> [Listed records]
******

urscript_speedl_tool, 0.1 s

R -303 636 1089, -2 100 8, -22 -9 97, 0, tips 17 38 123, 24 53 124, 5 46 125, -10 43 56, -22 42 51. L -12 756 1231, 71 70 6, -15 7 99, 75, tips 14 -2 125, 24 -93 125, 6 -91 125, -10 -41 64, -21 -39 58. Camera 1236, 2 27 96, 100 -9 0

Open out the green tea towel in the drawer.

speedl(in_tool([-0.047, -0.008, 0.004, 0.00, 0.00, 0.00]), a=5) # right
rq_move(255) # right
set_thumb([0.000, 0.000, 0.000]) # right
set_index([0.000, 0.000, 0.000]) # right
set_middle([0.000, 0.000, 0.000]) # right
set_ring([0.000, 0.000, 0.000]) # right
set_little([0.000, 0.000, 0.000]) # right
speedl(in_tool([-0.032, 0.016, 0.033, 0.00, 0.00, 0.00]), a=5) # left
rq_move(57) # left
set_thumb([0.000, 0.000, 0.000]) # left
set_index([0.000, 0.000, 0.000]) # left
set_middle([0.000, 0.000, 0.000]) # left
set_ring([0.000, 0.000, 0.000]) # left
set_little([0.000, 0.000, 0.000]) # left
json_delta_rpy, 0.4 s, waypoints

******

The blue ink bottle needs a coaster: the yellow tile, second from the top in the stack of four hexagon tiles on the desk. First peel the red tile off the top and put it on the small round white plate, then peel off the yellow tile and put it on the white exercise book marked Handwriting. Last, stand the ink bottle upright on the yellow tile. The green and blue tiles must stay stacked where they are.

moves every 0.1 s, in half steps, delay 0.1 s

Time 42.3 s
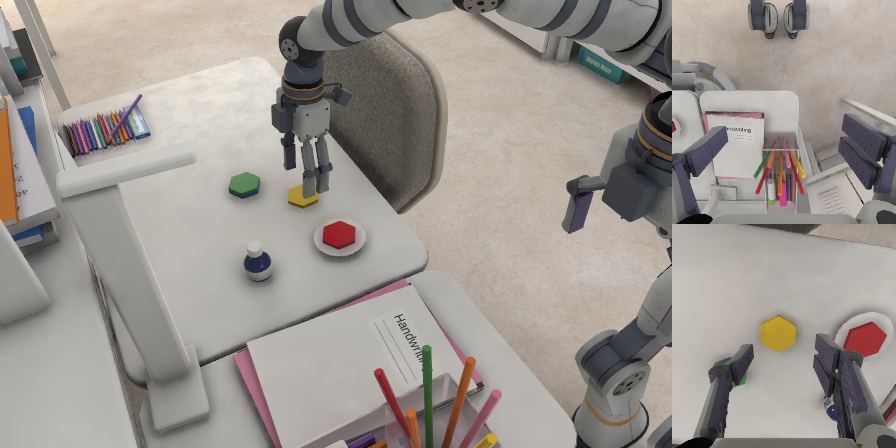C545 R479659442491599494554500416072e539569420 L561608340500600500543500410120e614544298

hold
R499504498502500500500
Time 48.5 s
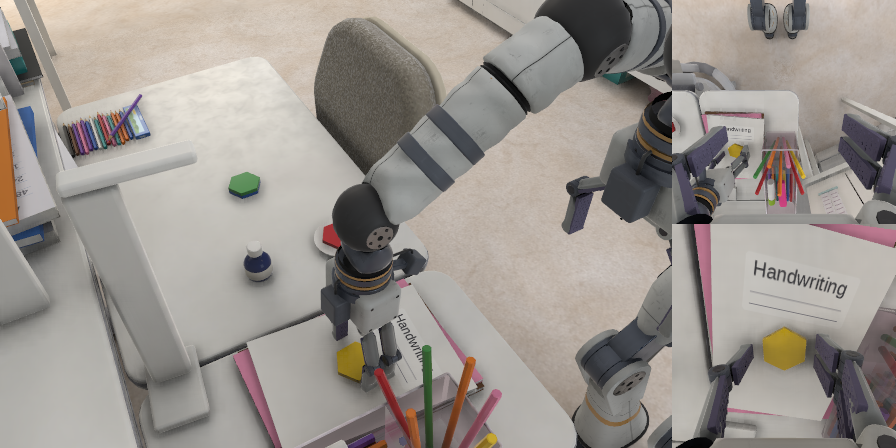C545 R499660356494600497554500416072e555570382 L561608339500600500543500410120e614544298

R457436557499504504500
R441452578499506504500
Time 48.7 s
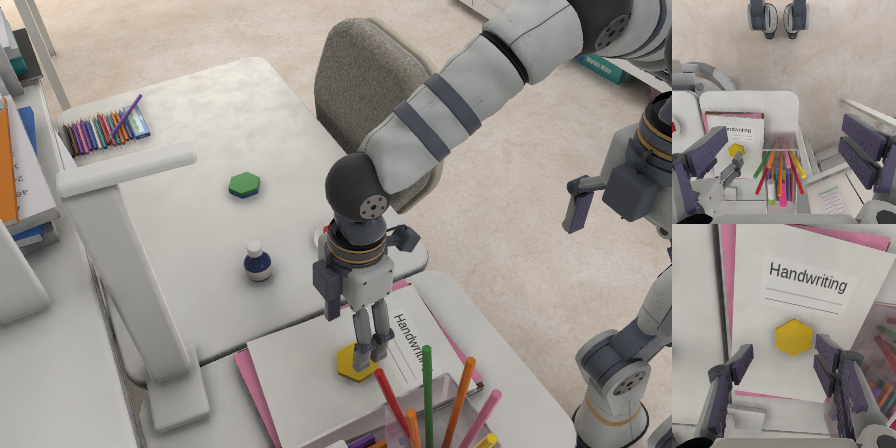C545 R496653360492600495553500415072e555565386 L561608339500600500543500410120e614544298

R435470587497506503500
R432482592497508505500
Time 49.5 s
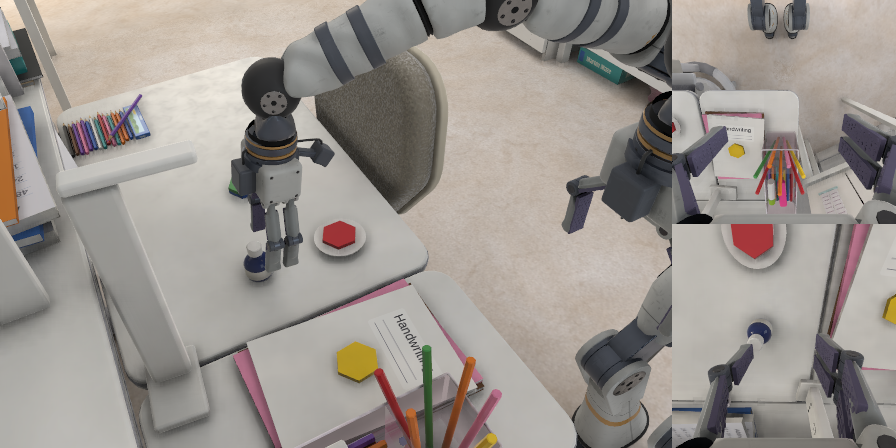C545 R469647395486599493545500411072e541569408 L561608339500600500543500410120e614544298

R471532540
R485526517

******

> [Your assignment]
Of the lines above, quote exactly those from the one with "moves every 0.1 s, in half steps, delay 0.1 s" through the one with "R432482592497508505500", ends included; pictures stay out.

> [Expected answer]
moves every 0.1 s, in half steps, delay 0.1 s

Time 42.3 s
C545 R479659442491599494554500416072e539569420 L561608340500600500543500410120e614544298

hold
R499504498502500500500
Time 48.5 s
C545 R499660356494600497554500416072e555570382 L561608339500600500543500410120e614544298

R457436557499504504500
R441452578499506504500
Time 48.7 s
C545 R496653360492600495553500415072e555565386 L561608339500600500543500410120e614544298

R435470587497506503500
R432482592497508505500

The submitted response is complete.